What, precisely does this mean? It means I feel weird, and I don't quite know what to do with myself. It's interesting, the effect of having a label. I imagine this particular effect is broadly similar for many diagnoses, to lesser and greater degrees. It's a waveform: you just start relaxing into it, and feeling relived by it, then you think 'oh shit, there's something wrong with me!', then it all starts again.
There is a satisfying feeling of loose ends being tied up. It's the explanatory scene at the end of every episode of Poirot, the metaphorical jigsaw pieces being placed. You think of all the things that you've been feeling over the years and you squidge all of your individual experiences into the shape of the words on the leaflet you've been given.
But its weirdly hard to relinquish the long-held belief that actually you're just quite shit at life, that its your own fault and you're just not trying hard enough, to something external like an Actual Real Life Diagnosis.
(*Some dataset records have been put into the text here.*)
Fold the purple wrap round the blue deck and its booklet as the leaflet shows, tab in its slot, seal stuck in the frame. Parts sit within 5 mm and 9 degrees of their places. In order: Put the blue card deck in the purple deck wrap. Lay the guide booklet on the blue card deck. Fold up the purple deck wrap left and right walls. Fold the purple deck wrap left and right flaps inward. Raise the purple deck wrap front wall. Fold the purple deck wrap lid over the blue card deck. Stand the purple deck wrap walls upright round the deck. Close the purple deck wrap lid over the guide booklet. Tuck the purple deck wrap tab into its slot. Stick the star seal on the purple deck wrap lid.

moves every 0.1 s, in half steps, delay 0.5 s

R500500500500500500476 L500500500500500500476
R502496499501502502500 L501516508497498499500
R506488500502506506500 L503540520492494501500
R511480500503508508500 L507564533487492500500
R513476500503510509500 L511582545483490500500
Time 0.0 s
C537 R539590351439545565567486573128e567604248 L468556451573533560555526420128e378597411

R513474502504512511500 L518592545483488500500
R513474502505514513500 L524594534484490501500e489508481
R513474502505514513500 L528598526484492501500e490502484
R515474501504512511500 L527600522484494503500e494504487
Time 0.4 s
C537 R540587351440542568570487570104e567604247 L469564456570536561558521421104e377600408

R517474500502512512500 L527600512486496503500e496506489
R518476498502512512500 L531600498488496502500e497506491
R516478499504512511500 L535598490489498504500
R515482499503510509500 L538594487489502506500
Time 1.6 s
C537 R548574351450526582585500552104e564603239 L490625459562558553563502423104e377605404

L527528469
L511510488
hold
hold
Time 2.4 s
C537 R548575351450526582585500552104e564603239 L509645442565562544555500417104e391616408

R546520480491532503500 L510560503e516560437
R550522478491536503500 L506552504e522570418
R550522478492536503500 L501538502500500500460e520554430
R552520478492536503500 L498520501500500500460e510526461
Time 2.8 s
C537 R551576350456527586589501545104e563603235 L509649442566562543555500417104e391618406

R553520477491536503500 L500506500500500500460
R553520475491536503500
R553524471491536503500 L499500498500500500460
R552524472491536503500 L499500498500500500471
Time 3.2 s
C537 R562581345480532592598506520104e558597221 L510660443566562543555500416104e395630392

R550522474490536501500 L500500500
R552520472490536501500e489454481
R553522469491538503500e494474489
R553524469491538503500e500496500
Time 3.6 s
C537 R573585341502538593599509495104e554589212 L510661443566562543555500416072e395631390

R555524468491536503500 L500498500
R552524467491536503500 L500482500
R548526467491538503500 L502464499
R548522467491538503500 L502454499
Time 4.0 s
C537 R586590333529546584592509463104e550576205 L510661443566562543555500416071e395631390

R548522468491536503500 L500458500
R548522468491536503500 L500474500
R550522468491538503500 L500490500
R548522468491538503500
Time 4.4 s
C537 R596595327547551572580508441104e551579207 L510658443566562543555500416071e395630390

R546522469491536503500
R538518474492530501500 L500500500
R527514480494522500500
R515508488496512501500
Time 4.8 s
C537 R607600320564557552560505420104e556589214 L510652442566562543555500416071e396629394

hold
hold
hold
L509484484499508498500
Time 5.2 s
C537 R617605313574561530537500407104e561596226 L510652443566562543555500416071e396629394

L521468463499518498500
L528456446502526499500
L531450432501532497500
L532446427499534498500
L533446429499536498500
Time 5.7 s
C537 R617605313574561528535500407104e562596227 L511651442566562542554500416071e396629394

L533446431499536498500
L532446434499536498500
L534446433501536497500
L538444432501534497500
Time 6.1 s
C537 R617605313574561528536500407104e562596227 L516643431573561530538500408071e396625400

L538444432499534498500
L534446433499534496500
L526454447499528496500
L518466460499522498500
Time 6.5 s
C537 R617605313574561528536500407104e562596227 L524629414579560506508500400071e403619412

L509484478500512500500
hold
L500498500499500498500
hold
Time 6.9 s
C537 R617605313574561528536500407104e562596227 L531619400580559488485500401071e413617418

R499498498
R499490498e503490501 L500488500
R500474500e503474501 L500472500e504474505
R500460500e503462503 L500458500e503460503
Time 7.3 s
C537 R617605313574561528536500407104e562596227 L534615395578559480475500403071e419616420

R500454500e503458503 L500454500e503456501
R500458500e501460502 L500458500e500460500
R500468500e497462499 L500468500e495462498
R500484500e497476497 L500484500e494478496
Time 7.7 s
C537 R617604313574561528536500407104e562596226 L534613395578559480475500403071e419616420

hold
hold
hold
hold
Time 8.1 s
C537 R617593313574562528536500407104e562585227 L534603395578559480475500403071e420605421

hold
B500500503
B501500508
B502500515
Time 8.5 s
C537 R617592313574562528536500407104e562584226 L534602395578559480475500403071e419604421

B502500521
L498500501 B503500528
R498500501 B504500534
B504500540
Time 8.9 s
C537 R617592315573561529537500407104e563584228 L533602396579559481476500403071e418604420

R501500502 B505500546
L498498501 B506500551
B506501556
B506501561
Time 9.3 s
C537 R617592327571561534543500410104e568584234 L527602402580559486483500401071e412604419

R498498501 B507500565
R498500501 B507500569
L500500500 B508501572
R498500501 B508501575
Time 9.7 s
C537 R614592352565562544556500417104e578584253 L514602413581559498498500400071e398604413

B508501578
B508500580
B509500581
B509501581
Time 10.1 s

Bits of what I thought were my personality are instantly explained and I can't quite accept that its not just me being defective.
There is also a fear that now I have an excuse, a reason to stop berating myself, I will luxuriate in it. Will I kick back and stop pushing myself as much as I have been, and retreat? Will it take even more effort now to venture out and smile, with a diagnosis weighing me down?
People who know me may be inclined to think that this is bollocks, that I'm just going through a rough patch and will be fine in a bit. I keep telling myself that too, to be honest. I'll shake it off and it'll be fine. but this is an underlying thing that has always been there. Most of the time it lurks, but sometimes it pushes itself into the front row, knocks out the bouncers, and jumps on the stage and dances naked. In other words, its pretty damn distracting, and it takes up a fair amount of my working brain.
There are a few cruel dichotomies that I am the victim of in life. I love nothing more than lying for hours in the sunshine, yet I have the palest, most prone to burning skin, for example. And this is one too. I love being around people. I love my friends more than anything, and I rely on them for my very existence. But this thing, this bloody diagnosis, means I can end up spending the precious time I have with them fighting with my instincts to run away from them, even though I desperately want to be with them.
You could be the one person who I want to spend the most amount of time with in the world. You could be the person that I am most interested in getting to know, or the person who I most want to impress. I might be really interested in your opinions, and desperately want to know about your life. But what will most likely happen is that I will sit in awkward silence and you will think "she hates me", or "she's not remotely sociable" or "bloody hell, she's really boring". If only you could hear the things running through my head at these times though. In my brain, I am running through all of my most sparkling, wittiest, intelligent observations and quietly discarding every one of them as being too unworthy of your consideration. Yeah, I know I should let you judge that, and I think about it constantly afterwards and how stupid I have been for not saying anything, but in the moment, none of those rational thoughts help. Conversely, you could be someone who I know I will never meet again. You could be a random person on the street who asks me directions, or a train conductor, or a waitress in a restaurant I will never visit again, and I will still have the same reactions.
I can often mask it, but my body lets me down. I can be sat having a nice chat with someone I have been friends with for years, and I am internally in full on fight-or-flight mode. My heart is pounding irregularly, my brain is rushing and I blush extravagantly. If this is how I am with people who I know love me, and who I have known for years, imagine how I am when I meet new people.
Some of you might be thinking 'why in the hell is she writing about this in public?' Some would say that this is the kind of thing that should be kept under wraps, behind closed doors, under the carpet and all that kind of thing. Well, I say bollocks to that. I have written before about how stubborn the stigma of mental health is, and I just don't subscribe to the idea that we still, in this day and age, need to be embarrassed about it. It's actually really hard and scary to write about it all in public, but it makes me feel better and I don't want to hide it away. I have enough faith in you, Dear Reader, that you wont think any less of me for it or judge me too much.